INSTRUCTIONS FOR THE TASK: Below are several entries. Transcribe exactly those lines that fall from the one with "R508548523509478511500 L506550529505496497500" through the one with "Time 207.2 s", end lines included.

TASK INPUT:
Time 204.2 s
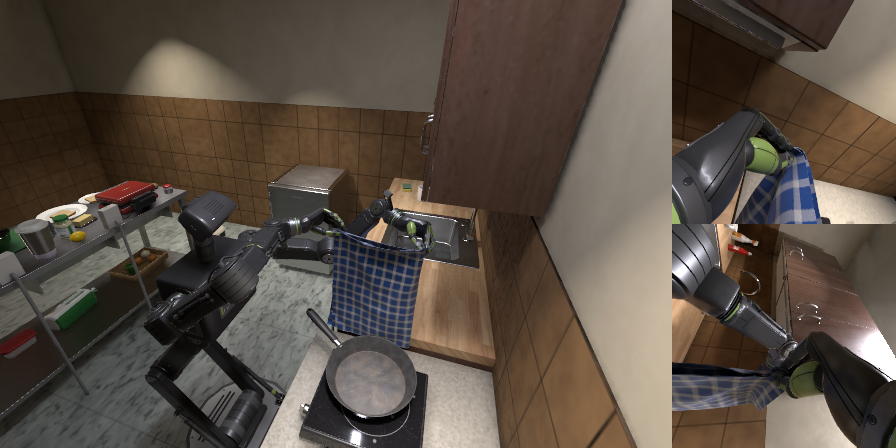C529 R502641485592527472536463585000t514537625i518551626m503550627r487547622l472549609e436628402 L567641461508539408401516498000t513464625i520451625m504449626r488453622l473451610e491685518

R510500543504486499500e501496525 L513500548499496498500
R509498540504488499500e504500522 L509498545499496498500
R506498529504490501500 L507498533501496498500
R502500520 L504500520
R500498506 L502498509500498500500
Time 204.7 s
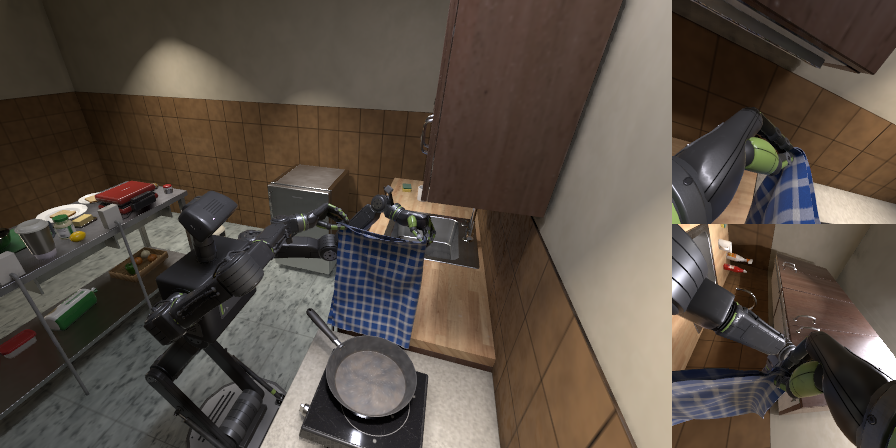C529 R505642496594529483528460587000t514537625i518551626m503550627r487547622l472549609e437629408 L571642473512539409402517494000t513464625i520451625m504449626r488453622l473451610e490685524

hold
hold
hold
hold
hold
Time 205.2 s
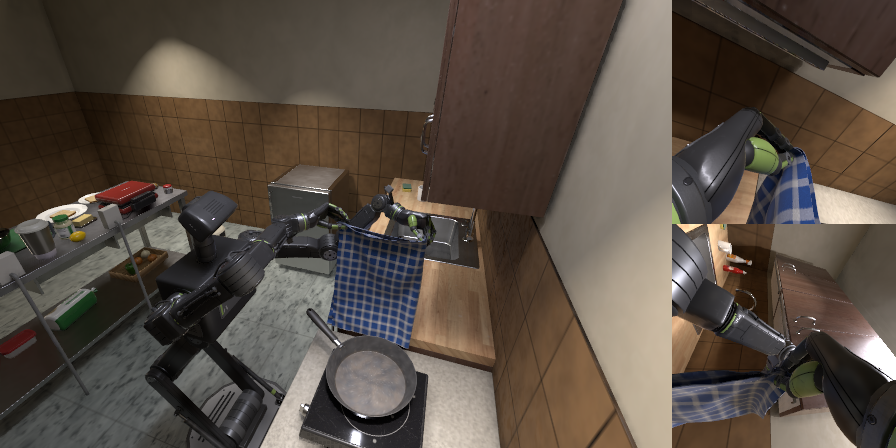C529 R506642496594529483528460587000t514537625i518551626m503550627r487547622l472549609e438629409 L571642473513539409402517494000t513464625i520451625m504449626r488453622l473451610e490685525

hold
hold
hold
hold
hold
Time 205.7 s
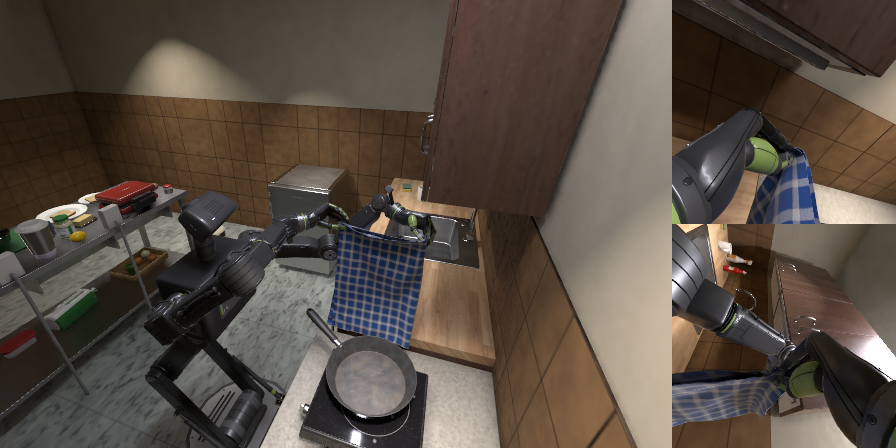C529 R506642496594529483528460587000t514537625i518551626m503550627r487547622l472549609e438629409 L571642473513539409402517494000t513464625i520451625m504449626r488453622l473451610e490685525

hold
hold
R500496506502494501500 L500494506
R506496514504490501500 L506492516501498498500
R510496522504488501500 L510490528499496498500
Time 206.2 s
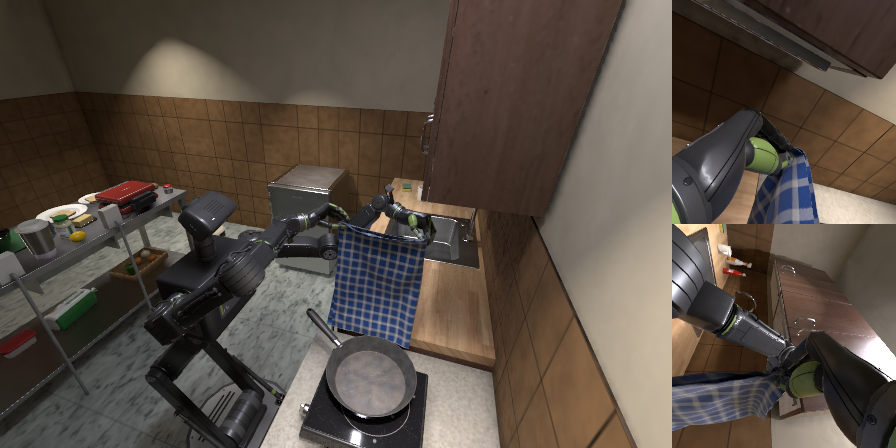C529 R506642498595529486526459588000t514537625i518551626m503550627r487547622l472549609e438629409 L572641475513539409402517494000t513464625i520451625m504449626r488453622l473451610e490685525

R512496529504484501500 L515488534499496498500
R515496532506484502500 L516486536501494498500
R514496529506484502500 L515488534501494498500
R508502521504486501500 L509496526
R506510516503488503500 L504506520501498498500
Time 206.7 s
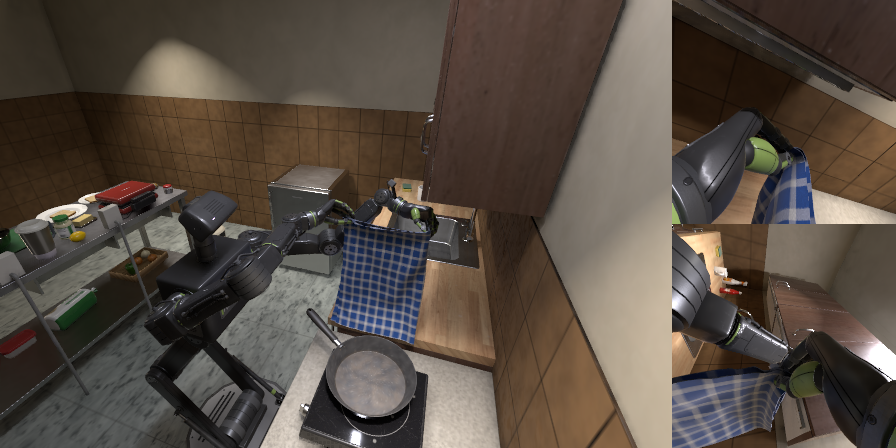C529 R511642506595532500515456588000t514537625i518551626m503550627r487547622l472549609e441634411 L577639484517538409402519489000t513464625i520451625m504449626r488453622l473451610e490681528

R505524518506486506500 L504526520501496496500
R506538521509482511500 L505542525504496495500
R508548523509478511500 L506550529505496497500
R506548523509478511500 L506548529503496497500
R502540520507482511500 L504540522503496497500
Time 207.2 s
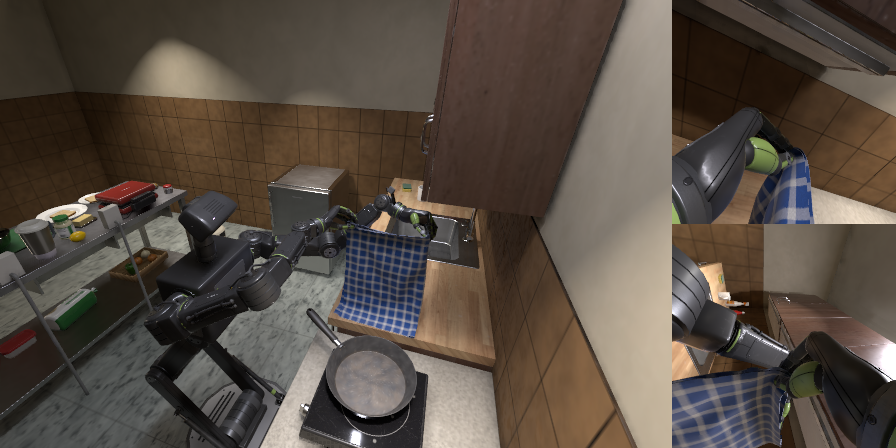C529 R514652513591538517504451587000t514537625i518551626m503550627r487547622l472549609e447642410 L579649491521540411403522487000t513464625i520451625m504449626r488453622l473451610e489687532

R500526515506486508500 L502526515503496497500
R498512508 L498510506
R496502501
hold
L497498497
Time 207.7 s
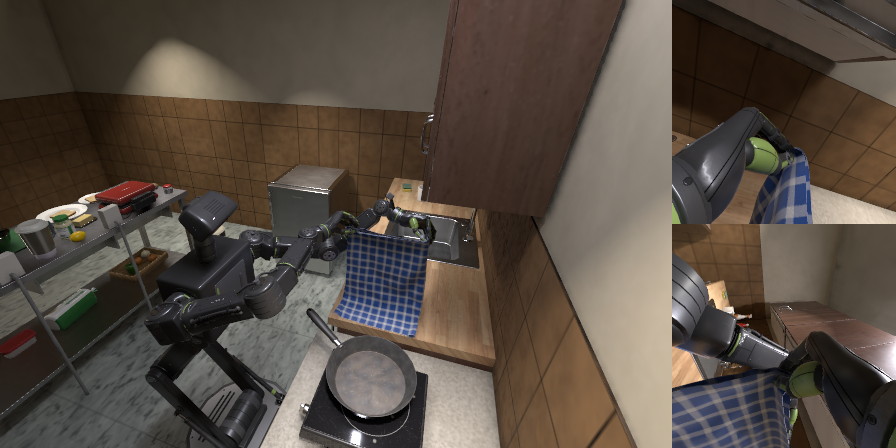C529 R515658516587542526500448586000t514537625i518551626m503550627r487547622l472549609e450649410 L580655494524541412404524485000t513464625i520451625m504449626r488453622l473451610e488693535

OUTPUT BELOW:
R508548523509478511500 L506550529505496497500
R506548523509478511500 L506548529503496497500
R502540520507482511500 L504540522503496497500
Time 207.2 s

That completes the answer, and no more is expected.